Summer Forage Seeding Options

Poor establishment of a spring forage seeding due to dry conditions.

Poor establishment of a spring forage seeding due to dry conditions.

Persistent dry weather has led to poor establishment of many new forage seeding throughout the region. Many farmers are wondering what to do with these failed or very poor stands?

The first step is to complete a thorough assessment of the field to see how much of the area did not establish.  If the stand looks like it is growing but just far behind where it should be at this point, the best measure may be to mow off the likely dense sward of weeds to allow the struggling forages to gain some sunlight. The recent moisture may push these forages along allowing them proper growth prior to the winter months.

It may be possible to just fill in poorly established spots with a no-till seeder in the late summer, preferably in late July or August so that forage seedlings have the six to eight weeks of growth needed to get established before a killing frost. Also, to reduce competition from the existing stand, mow the stand just previous to seeding.
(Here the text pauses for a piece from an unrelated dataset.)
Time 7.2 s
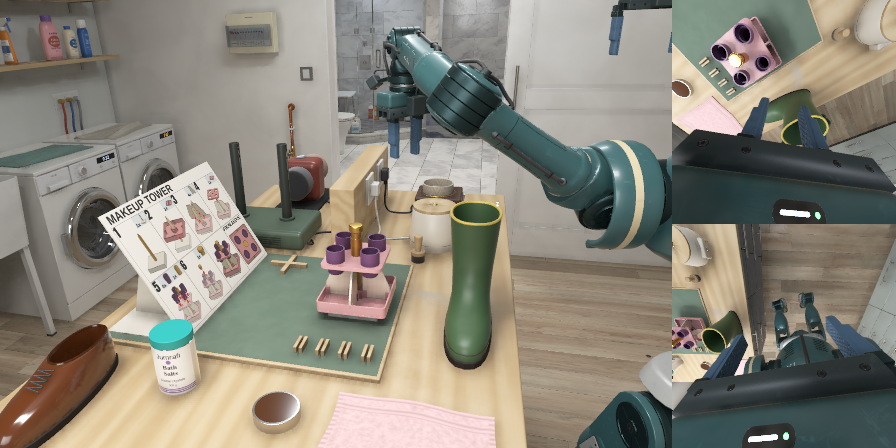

If soil conditions are extremely dry, this method may not be successful.

If you are in dire need of feed, it is not too late to seed a summer annual. The best choice in early to mid July would be a sudangrass or sorghum-sudangrass cross. These forages establish quickly in the heat and can produce ample forage even in dry conditions. If seeding later than July, consider planting a cool season annual such as oats, annual ryegrass, or triticale. Any of these choices will produce 1 to 2 tons of dry matter of high quality feed. Check out our warm and cool season forage reports at:

Sudangrass (with sunflower and sunn hemp).

Sudangrass (with sunflower and sunn hemp).

A final option is to consider replanting the forage seeding in the late summer. These late summer seedings generally occur in August so that they have plenty of time to establish prior to fall dormancy. A rule of thumb is to plant 6 to 8 weeks before your average date of a killing frost. Seeding rates and seeding depth (1/4 to 1/2 depth) should remain the same for late summer seedings. Weed control is generally not an issue this time of the year so a nurse crop is not recommended and only competes with the new seeding for moisture, nutrients, and space. Avoid Italian or annual ryegrass in your mixtures as these grasses tend to grow rapidly in the fall and can be very competitive with other forage species.

Soil is warmer this time of the year so with adequate moisture the crop will develop and canopy at a much faster rate. Forage yields of late summer seedings during the first production year are often comparable to mature forage stands! Remember ample moisture needs to be present to get these shallow seeded crops off and running. If we go into August extremely dry, it is best to wait until there is some adequate rain.